Saving the State of Enumerators

Cyrus and I were writing some code together the other day and we used an interesting data structure that I wanted to share with you. This data structure I will call a chain which is essentially a immutable singlely linked list.

interface

IChain<T> : IEnumerable<T>
{
IChain<T> Next { get; }
T Value { get; }
}

It is possible to provide a lot of the necessary functionality through an abstract class.

abstract

class AbstractChain<T> : IChain<T>
{
public abstract IChain<T> Next { get; }
public abstract T Value { get; }

public IEnumerator<T> GetEnumerator()
{
IChain<T> current = this;
while (current != null)
{
yield return current.Value;
current = current.Next;
}
}

System.Collections.IEnumerator System.Collections.IEnumerable.GetEnumerator()
{
return this.GetEnumerator();
}
}

Of course, a simple concrete Chain class has a very straightforward implementation.
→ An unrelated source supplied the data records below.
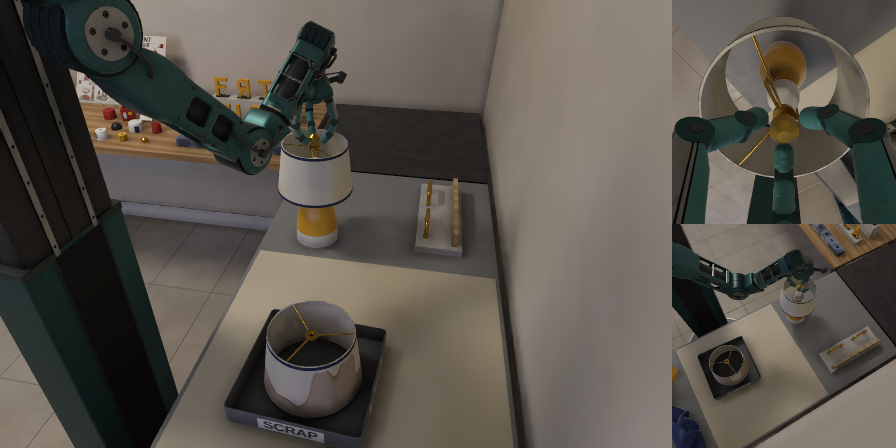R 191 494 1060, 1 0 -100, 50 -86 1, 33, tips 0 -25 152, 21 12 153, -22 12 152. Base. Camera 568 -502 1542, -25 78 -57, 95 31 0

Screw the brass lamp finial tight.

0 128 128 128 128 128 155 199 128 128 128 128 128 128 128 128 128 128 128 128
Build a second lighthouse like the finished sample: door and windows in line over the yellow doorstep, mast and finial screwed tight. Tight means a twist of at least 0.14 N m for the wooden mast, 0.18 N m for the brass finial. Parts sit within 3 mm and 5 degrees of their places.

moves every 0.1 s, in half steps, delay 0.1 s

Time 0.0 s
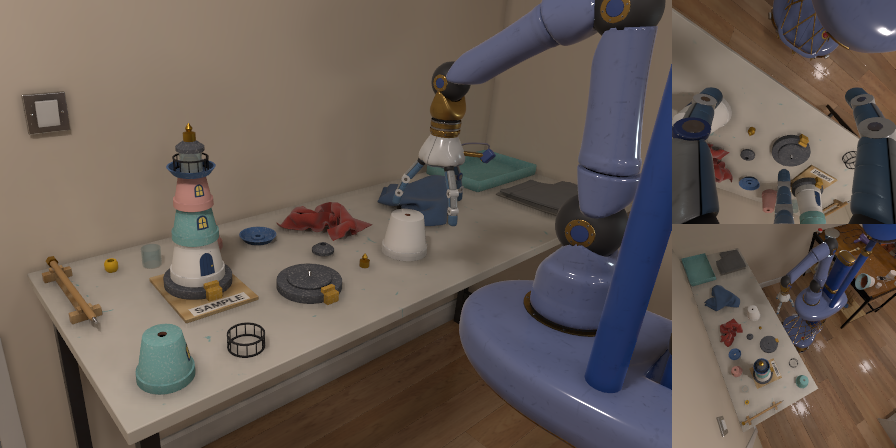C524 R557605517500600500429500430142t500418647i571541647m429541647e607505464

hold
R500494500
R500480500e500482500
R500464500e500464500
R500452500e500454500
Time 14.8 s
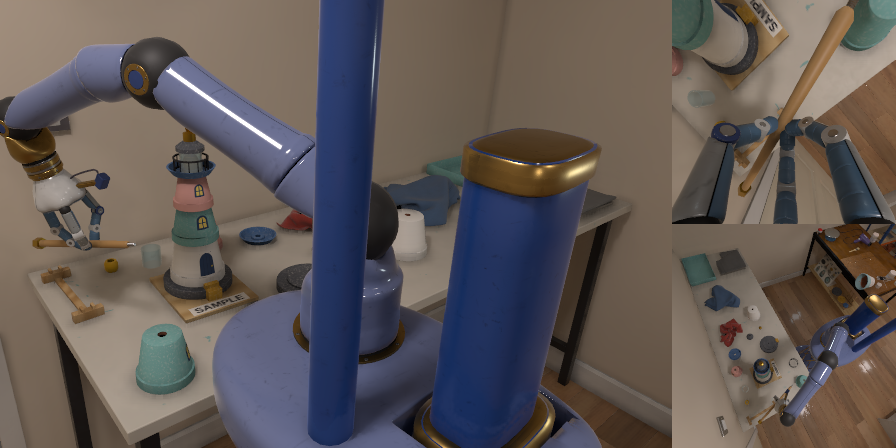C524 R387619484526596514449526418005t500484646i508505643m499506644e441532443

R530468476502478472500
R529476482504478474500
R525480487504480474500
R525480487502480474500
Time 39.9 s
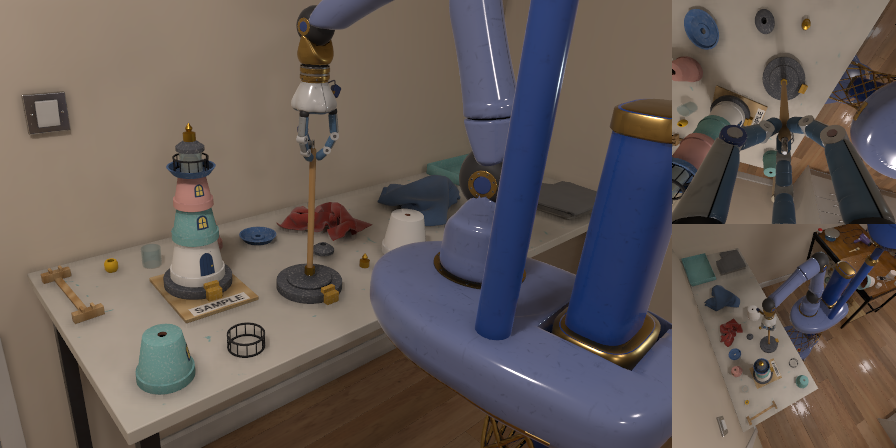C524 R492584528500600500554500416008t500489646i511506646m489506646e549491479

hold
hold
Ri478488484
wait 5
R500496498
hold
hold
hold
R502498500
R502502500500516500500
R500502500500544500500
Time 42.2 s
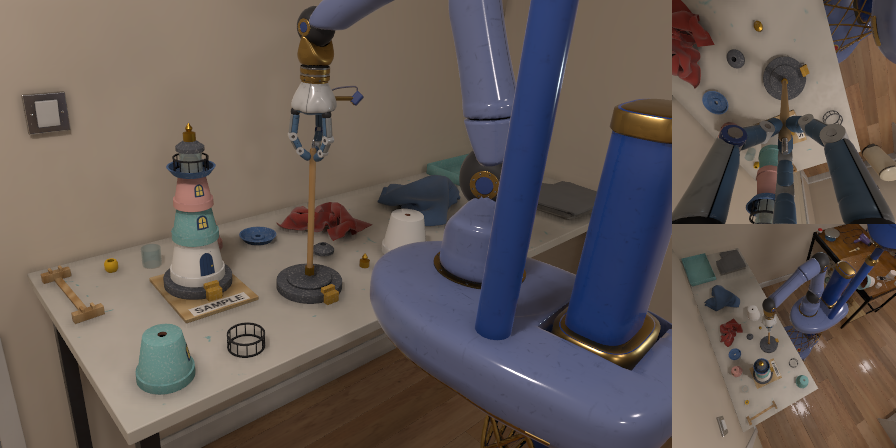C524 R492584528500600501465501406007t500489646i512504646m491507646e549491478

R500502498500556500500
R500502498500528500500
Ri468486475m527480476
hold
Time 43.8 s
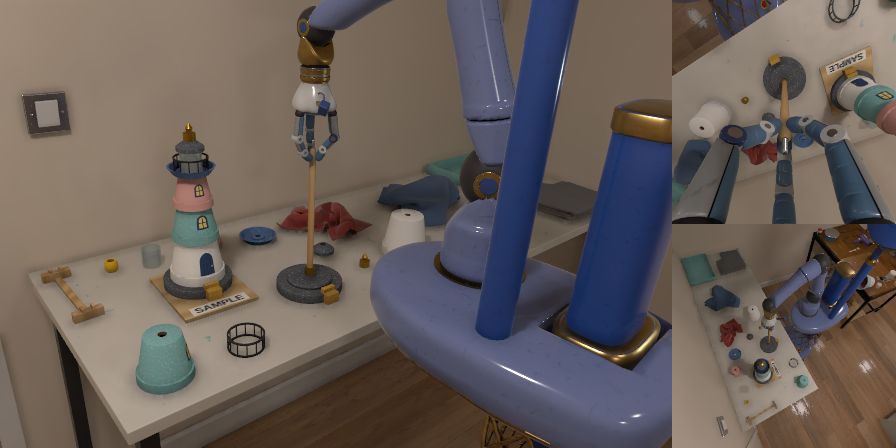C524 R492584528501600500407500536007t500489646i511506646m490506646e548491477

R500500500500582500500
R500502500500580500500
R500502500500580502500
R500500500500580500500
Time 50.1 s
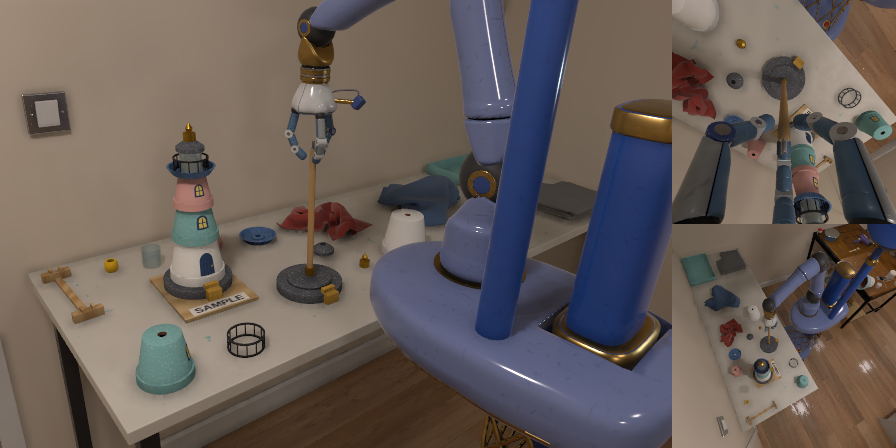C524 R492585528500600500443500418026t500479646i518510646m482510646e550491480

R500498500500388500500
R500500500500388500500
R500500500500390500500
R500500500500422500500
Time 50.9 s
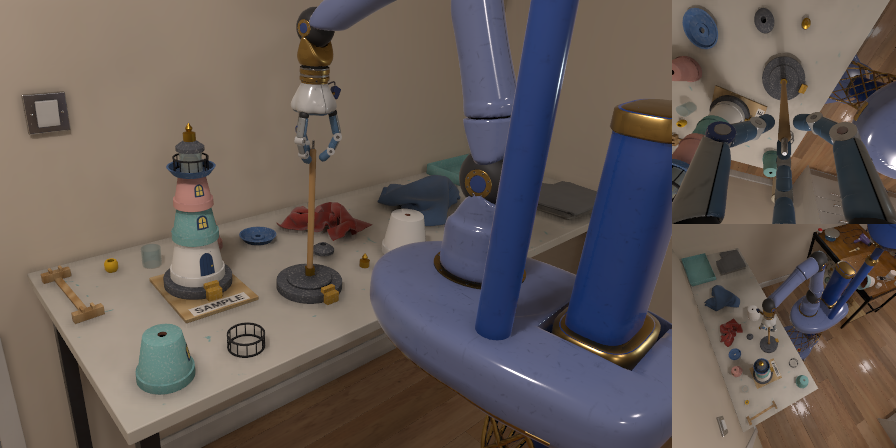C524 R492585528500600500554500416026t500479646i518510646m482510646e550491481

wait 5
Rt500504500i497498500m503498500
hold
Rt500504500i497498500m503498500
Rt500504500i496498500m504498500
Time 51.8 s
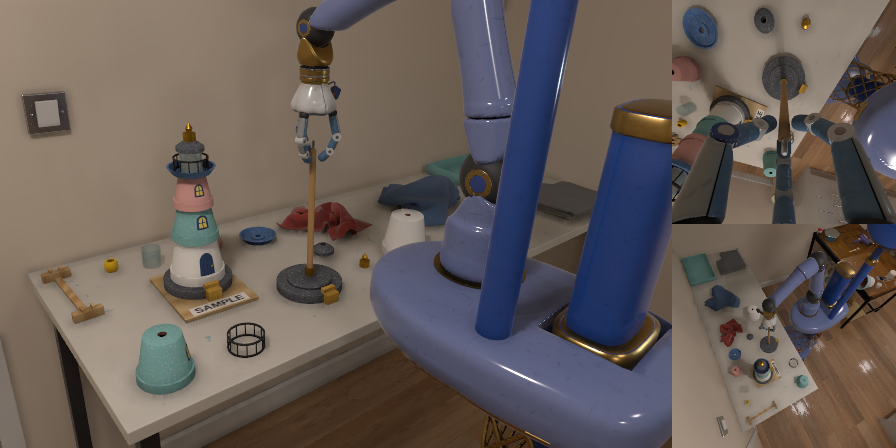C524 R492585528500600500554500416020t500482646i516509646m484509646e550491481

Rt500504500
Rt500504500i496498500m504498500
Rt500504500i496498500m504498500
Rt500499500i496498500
class Chain<T> : AbstractChain<T>
{
IChain<T> next;
T value;

public Chain(IChain<T> next, T value)
{
this.next = next;
this.value = value;
}

public Chain(T value)
: this(null, value)
{
}

public override T Value
{
get { return value; }
}

public override IChain<T> Next
{
get { return next; }
}
}

In this implementation, each node contains a value and every node but the last node has a link to the next node. The last node has a null instead of a link to the next node. But what if I don't want to create the whole list upfront? What if I know how to create it, but I don't want the overhead of creation and then traversal. The solution of course is to lazily create the linked list or create it on demand.
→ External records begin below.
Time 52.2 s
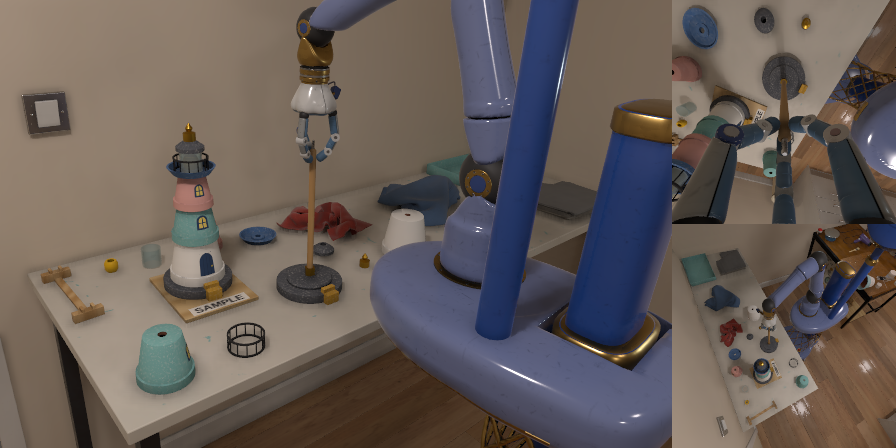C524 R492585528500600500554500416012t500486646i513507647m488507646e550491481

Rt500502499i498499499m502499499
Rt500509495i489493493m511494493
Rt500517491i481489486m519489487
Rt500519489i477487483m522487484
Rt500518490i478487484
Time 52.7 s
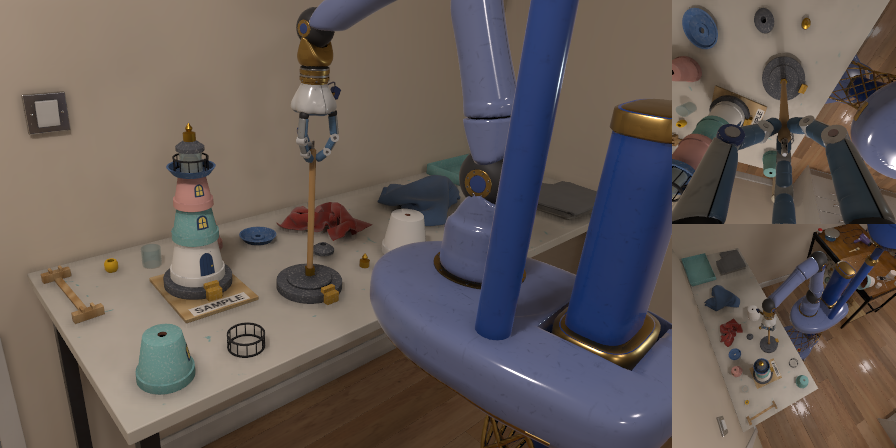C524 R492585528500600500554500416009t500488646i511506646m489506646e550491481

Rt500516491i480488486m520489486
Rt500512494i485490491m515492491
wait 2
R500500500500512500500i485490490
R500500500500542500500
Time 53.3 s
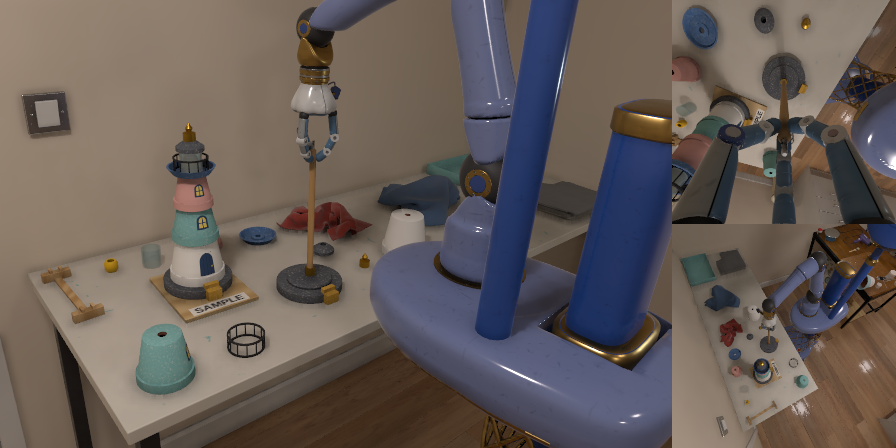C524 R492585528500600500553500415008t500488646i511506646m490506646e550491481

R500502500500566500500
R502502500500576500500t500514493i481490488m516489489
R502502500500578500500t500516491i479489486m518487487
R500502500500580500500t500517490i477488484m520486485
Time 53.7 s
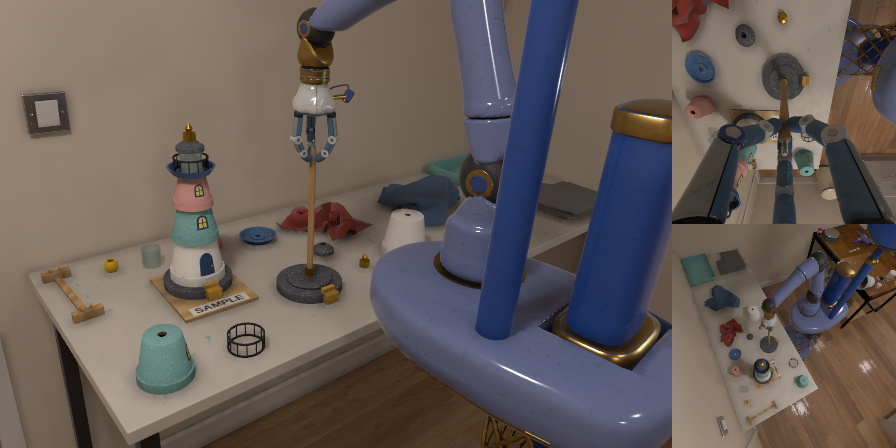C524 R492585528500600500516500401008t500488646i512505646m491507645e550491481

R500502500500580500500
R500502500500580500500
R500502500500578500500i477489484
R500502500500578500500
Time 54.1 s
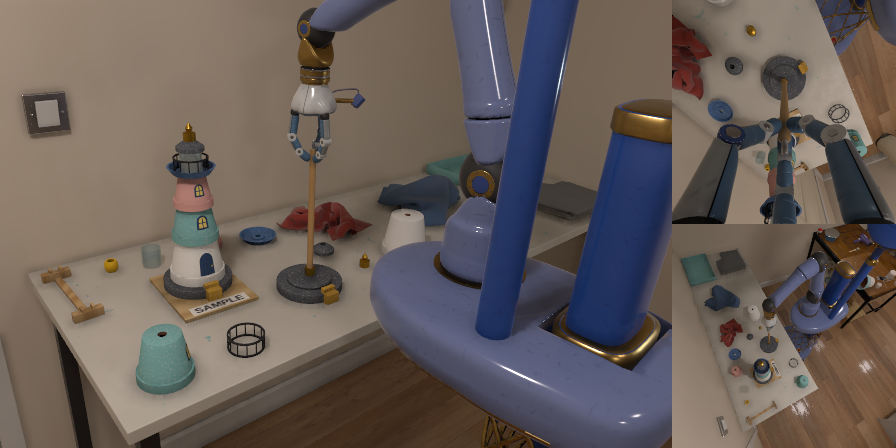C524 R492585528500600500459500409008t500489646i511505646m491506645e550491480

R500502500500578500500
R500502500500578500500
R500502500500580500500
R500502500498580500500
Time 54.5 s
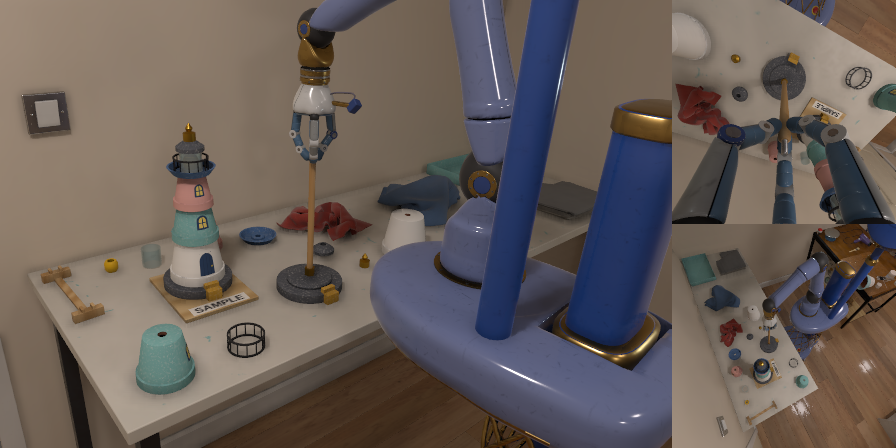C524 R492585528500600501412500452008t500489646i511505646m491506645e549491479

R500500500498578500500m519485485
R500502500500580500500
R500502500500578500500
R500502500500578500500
class LazyChain<T> : AbstractChain<T>
{
IChain<T> next;
T value;
IEnumerator<T> enumerator;

LazyChain(T value, IEnumerator<T> enumerator)
{
this.value = value;
this.enumerator = enumerator;
}

public static IChain<T> Create(IEnumerable<T> enumerable)
{
return Create(enumerable.GetEnumerator());
}

static IChain<T> Create(IEnumerator<T> enumerator)
{
if (enumerator.MoveNext())
{
return new LazyChain<T>(enumerator.Current, enumerator);
}
return null;
}

public override IChain<T> Next
{
get
{
if (enumerator != null)
{
next = Create(enumerator);
enumerator = null;
}
return next;
}
}

public override T Value
{
get { return value; }
}
}

Notice how the constructor to a lazy chain does not take a link to the next chain, it takes an enumerator. It uses this enumerator to create the next link when it is first accessed. One great application where this is useful is in rollbacking an enumerator. It is sometimes useful to be able to mark a place in the execution of an enumerator and then reset to that point and iterate again. The lazy chain makes such behavior possible and efficient. For an example, consider the following program.

class Program
{
static IEnumerable<int> GetNumbers()
{
for (int i = 0; i < 10; ++i)
{
yield return i;
}
}
static void Main(string[] args)
{
IChain<int> intChain = LazyChain<int>.Create(GetNumbers());
IChain<int> savedChain = null;
for (int i = 0; intChain != null; ++i)
{
if (intChain.Value == 5)
{
savedChain = intChain;
}
intChain = intChain.Next;
}
if (savedChain != null)
{
foreach (int i in savedChain)
{
Console.WriteLine(i);
}
}
}
}

Although the iterator iterates through all of the numbers, we pick execution up again where the value was five and then proceed to print out the numbers. Furthermore, the code to iterate over the chains is ignorant of the fact of what kind of chain it is dealing with. While this example is a bit contrived, it does illustrate the ability of the data structure to mark and continue over enumerators while preserving immutability. For Cyrus and I, it greatly simplified the design of a component that we were working on while preserving performance.